Auto comment: topic has been updated by AvaraKedavra (previous revision, new revision, compare).

There is a mistake in the last line, it should be best_i + sum(i+1,i+len) — k (it is written correctly in the sample code).

As for the reasoning, Suppose you want to find score of array of length len starting at index, then let rem=len%m. The your score would be sum(i,i+rem-1) -k + max(i+rem).

where max(i+rem) is the maximum score you can obtain if you are starting at index (i+rem) and your sub-array's length is multiple of m (i.e. m, 2m, 3m...)

Now, you can notice that max[i] = sum(i,i+m-1) + max[i+m]. Your base case would be max[n-m]= MAX(0, sum(n-m,n-1)], and max[i]=0 for all i greater than n-m and less than n-1.

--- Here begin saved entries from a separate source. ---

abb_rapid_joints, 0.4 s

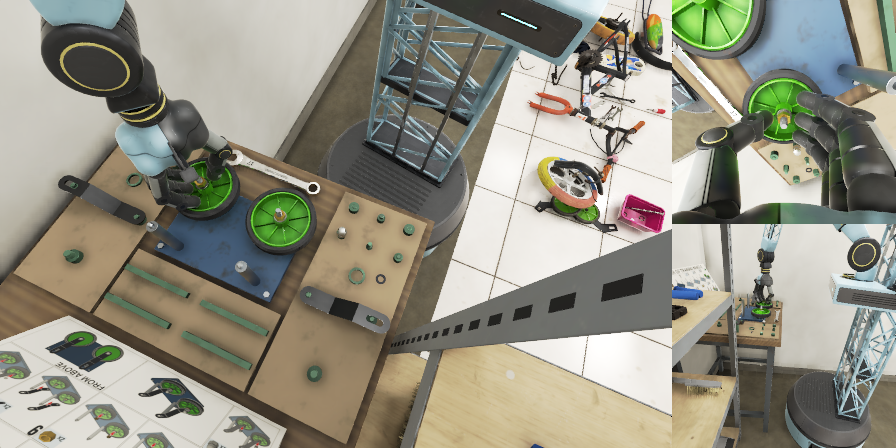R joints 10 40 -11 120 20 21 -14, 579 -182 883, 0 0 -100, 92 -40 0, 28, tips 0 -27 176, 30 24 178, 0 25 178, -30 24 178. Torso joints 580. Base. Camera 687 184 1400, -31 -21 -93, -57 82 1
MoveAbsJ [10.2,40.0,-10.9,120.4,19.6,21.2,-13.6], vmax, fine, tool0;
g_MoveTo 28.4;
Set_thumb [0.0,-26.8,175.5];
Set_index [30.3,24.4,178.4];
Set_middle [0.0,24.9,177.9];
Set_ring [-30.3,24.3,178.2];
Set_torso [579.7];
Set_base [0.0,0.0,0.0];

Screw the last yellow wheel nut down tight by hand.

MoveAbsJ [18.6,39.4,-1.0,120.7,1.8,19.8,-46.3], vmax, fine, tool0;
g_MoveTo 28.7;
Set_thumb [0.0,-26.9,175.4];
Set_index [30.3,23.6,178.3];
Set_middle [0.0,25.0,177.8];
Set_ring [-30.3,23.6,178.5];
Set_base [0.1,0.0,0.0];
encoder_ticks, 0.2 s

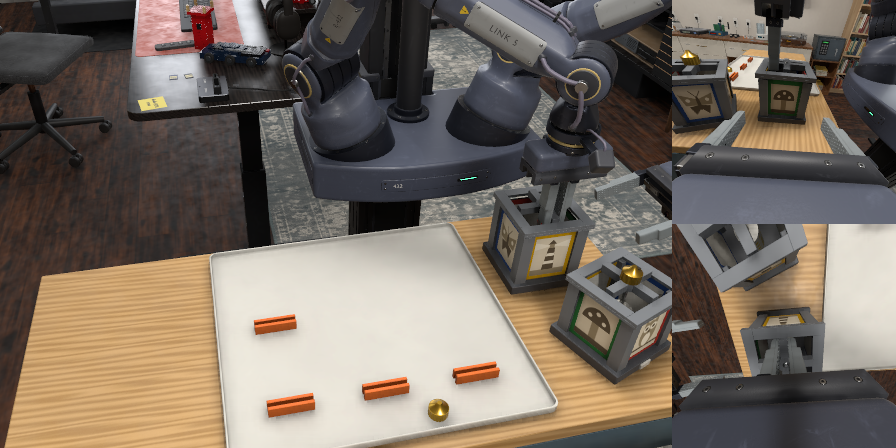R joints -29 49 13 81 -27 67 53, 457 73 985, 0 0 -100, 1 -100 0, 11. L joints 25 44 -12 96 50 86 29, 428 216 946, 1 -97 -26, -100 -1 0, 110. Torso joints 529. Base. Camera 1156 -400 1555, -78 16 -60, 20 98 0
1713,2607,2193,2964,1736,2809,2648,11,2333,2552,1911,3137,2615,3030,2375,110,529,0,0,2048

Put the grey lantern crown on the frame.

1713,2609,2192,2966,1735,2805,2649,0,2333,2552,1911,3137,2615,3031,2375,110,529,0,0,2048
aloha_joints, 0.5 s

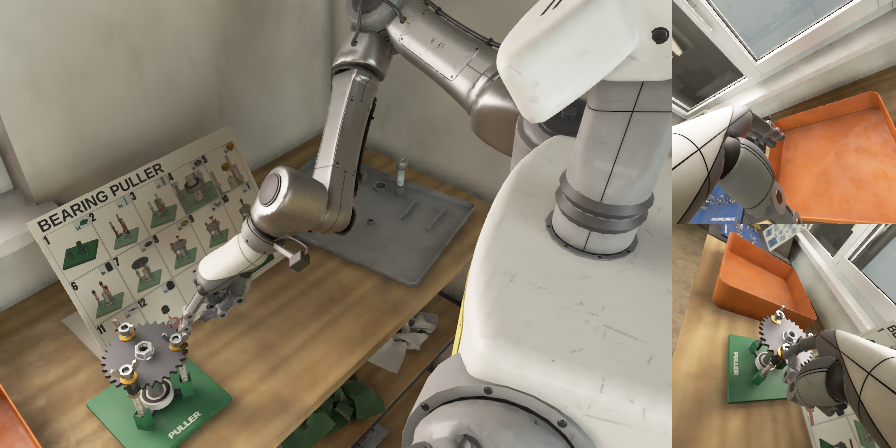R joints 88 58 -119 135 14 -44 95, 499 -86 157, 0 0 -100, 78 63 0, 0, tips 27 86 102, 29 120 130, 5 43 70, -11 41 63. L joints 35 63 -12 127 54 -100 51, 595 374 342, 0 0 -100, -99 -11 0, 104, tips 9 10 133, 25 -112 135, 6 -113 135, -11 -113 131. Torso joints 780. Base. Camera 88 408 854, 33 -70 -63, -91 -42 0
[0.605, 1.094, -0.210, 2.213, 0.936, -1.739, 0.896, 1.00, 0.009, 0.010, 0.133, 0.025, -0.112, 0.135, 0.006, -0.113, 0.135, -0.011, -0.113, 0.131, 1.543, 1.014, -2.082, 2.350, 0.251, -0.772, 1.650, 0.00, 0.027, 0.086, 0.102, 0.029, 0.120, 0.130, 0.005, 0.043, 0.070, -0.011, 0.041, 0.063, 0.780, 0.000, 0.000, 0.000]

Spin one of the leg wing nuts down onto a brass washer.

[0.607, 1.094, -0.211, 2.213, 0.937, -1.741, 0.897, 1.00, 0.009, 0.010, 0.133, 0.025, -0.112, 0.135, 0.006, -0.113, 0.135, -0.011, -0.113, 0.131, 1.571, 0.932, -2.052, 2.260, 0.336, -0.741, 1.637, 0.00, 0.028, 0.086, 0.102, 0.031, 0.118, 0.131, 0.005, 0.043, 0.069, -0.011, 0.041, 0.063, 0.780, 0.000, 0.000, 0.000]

After your max array is calculated you can go through all the indices and for each rem = 1,2,3....m, find out the maximum score.

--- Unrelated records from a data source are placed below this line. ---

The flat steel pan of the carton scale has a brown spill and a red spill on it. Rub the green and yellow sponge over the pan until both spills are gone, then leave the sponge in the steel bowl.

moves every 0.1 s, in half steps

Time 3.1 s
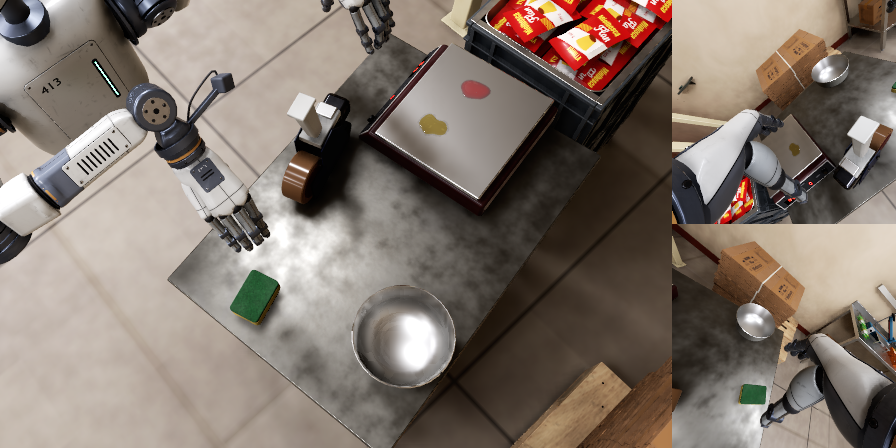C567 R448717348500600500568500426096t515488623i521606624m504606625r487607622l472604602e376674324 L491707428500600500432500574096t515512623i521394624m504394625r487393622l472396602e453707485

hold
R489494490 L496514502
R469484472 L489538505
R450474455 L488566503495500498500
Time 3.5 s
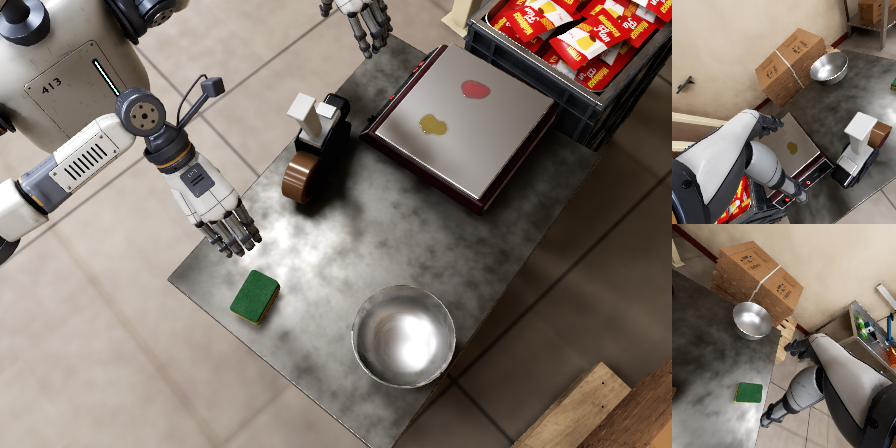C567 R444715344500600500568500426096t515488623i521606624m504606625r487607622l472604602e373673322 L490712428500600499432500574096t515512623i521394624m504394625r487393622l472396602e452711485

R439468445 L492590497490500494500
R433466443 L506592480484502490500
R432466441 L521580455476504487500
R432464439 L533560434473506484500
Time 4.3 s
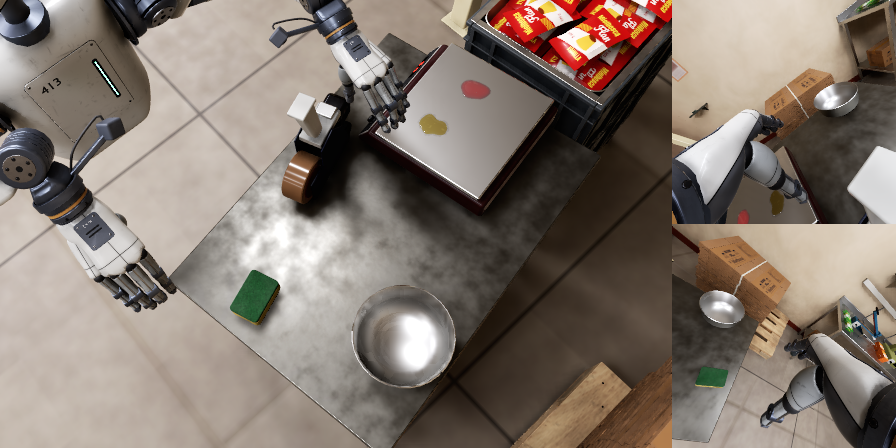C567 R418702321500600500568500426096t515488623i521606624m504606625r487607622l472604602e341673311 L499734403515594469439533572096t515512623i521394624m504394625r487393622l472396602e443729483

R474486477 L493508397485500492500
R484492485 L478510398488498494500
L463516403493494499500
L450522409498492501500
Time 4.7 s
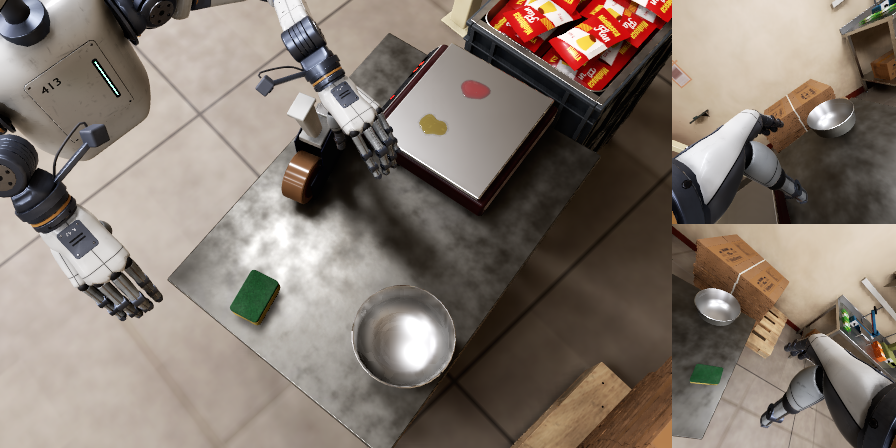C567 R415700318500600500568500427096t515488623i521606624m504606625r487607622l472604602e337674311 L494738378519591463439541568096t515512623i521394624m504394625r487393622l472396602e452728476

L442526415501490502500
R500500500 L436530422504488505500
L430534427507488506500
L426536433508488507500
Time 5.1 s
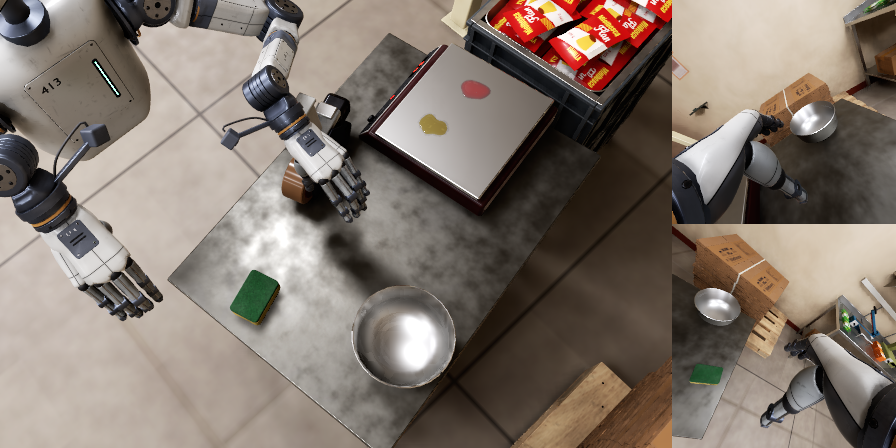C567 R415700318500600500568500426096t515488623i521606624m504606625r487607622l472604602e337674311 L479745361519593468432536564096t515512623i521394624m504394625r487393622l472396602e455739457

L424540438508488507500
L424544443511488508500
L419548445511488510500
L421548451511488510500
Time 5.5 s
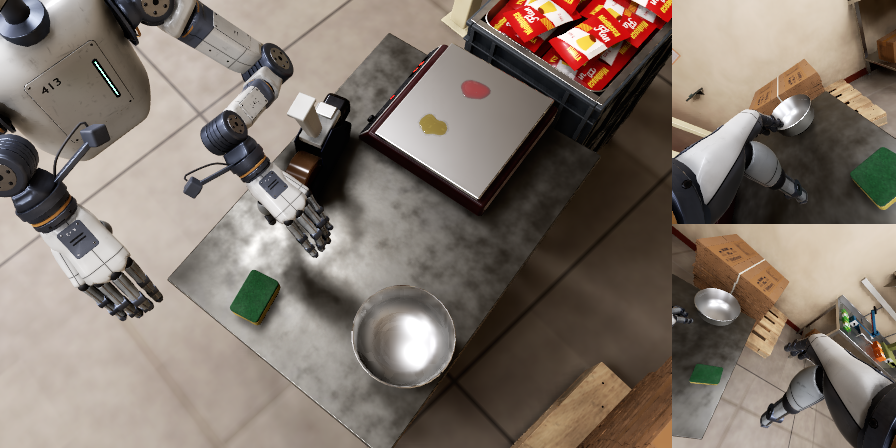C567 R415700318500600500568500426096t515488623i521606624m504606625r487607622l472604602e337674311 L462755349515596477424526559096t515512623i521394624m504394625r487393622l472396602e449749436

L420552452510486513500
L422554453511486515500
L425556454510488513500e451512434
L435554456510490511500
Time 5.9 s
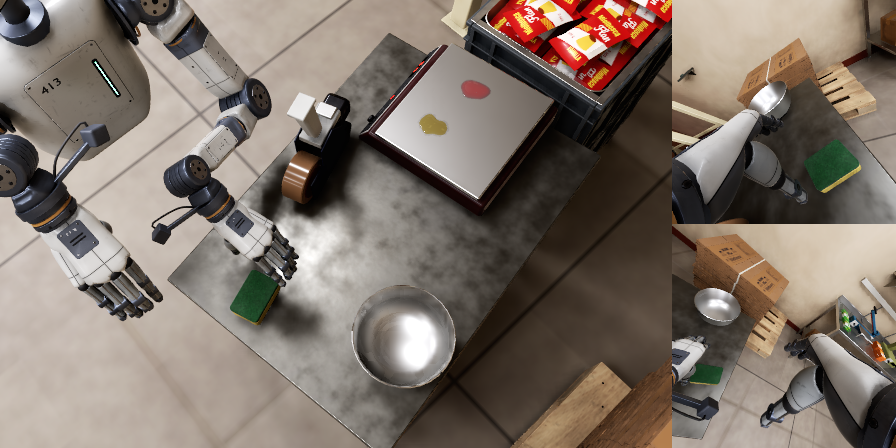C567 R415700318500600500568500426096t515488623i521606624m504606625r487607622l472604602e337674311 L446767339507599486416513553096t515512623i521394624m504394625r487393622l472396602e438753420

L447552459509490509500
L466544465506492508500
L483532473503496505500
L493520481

Basically, the idea is: we want to apply one of the usual solutions to the maximum sum on subarray problem with an additional constraint.

The additional constraint is the following one: basically, we get $$$k$$$ penalty if the subarray contains at least $$$1$$$ element, additional $$$k$$$ penalty for a subarray containing at least $$$m+1$$$ elements, additional $$$k$$$ for a subarray with at least $$$2m+1$$$ elements, and so on.

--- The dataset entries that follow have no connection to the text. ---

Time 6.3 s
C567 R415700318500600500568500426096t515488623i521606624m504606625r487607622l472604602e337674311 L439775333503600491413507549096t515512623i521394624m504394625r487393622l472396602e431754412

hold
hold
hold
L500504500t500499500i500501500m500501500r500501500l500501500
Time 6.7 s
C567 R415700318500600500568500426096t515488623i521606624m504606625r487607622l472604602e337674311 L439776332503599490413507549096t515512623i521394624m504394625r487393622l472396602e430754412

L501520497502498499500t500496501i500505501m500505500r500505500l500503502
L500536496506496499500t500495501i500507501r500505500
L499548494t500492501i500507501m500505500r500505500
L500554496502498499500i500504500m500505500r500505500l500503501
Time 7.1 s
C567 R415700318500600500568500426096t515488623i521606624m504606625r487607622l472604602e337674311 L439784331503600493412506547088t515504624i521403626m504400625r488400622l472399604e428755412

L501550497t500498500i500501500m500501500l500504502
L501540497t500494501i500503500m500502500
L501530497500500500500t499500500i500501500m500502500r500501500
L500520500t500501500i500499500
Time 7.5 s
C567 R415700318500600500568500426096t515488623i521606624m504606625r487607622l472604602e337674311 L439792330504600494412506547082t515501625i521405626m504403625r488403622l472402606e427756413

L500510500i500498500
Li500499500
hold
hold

Suppose we iterate on the left border of the subarray we're interested in. We can reduce some elements by $$$k$$$ to maintain the penalty. So, the first element which we decrease by $$$k$$$ will be the $$$1$$$-st after the left border; the second element will be the $$$(m+1)$$$-th after the left border, and so on.

Obviously, iterating on the left border is too slow, if we want to model these decreases and search for the best right border. However, we can instead iterate on the remainder of the left border modulo $$$m$$$, because this leads to similar decreases. If our left border $$$l$$$ has remainder modulo $$$m$$$ equal to $$$x$$$, then we need to decrease the $$$x$$$-th element of the array, the element $$$(x+m)$$$, the element $$$(x+2m)$$$, and so on.

And now we need to find the maximum sum on subarray with the remainder of $$$l$$$ modulo $$$m$$$ equal to $$$x$$$. We can modify our prefix sum approach to consider only such subarrays of follows: while we keep track of the minimum value of $$$p_l$$$, we consider only values of $$$l$$$ having $$$l \bmod m = x$$$.

So, this is how we get a solution in $$$O(nm)$$$.